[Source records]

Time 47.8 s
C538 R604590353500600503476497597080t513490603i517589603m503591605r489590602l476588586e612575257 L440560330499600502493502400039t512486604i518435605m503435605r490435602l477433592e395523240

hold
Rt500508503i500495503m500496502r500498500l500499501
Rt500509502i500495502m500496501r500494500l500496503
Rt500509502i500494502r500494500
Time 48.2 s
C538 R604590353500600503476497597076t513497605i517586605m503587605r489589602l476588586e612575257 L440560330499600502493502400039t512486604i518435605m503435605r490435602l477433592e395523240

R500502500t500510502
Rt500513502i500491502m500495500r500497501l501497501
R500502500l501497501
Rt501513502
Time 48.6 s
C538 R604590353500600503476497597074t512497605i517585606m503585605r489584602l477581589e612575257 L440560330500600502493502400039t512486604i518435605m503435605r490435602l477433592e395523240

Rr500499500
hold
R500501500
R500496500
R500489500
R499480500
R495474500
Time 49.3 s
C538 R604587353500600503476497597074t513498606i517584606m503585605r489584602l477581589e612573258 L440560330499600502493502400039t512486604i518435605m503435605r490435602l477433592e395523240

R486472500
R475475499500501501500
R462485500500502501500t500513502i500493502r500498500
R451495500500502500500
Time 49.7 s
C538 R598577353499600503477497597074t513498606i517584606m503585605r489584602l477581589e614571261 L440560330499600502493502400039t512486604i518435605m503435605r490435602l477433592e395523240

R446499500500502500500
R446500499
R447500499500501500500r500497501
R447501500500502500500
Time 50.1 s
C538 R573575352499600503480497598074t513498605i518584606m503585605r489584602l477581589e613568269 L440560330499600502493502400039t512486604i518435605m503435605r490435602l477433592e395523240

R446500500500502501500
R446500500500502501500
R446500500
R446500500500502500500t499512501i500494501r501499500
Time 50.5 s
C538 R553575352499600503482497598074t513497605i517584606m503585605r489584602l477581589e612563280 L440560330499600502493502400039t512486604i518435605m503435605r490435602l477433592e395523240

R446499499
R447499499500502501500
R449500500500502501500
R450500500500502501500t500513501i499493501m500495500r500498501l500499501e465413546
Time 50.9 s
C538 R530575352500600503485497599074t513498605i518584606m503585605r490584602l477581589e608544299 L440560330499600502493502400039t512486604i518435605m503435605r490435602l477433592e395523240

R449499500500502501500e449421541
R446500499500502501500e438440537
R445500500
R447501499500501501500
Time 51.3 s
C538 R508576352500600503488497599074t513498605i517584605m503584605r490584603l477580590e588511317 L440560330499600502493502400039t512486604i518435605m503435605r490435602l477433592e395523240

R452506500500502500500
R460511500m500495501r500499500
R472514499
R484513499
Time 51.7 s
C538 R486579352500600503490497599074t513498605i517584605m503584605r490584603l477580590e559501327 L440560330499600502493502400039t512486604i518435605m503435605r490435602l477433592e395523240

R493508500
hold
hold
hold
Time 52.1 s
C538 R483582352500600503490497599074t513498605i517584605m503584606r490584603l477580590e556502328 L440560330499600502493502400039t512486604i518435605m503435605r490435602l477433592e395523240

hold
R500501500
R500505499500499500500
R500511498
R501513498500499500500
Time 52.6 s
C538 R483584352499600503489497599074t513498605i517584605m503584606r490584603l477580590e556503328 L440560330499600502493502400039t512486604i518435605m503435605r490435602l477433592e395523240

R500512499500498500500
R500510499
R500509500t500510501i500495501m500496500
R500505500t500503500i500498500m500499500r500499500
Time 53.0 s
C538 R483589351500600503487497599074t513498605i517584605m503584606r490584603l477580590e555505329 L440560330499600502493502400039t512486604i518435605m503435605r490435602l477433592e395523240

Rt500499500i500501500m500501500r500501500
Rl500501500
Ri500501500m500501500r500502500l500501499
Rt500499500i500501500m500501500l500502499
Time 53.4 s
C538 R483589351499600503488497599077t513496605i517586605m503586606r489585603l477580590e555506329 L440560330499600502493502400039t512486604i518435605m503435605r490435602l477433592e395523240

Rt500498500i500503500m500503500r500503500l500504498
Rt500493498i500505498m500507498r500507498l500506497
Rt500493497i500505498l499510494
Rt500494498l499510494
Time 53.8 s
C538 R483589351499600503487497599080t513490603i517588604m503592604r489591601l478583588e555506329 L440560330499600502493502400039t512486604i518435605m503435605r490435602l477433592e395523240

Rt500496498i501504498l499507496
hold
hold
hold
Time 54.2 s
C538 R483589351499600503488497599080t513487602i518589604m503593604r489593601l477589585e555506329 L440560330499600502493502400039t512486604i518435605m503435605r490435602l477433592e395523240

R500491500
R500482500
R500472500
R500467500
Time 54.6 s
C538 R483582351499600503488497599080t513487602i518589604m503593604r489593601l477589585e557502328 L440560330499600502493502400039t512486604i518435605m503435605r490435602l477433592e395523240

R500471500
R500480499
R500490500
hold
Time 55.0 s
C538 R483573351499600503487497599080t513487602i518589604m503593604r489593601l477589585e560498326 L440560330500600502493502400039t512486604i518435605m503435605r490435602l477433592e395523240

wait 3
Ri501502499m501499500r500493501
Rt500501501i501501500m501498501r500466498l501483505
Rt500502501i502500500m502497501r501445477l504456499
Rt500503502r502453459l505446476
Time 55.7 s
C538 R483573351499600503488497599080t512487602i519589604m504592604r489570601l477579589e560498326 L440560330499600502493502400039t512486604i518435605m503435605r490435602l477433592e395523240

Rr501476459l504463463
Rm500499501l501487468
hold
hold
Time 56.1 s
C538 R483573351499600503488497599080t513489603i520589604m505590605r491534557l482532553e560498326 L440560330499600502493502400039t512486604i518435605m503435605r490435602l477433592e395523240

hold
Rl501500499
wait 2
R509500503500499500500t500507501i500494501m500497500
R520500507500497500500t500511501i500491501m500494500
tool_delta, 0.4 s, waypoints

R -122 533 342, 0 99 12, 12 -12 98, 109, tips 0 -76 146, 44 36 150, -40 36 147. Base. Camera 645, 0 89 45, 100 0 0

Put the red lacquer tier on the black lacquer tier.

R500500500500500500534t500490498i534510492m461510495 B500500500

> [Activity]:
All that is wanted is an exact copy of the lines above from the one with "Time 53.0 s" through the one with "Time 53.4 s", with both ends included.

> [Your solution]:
Time 53.0 s
C538 R483589351500600503487497599074t513498605i517584605m503584606r490584603l477580590e555505329 L440560330499600502493502400039t512486604i518435605m503435605r490435602l477433592e395523240

Rt500499500i500501500m500501500r500501500
Rl500501500
Ri500501500m500501500r500502500l500501499
Rt500499500i500501500m500501500l500502499
Time 53.4 s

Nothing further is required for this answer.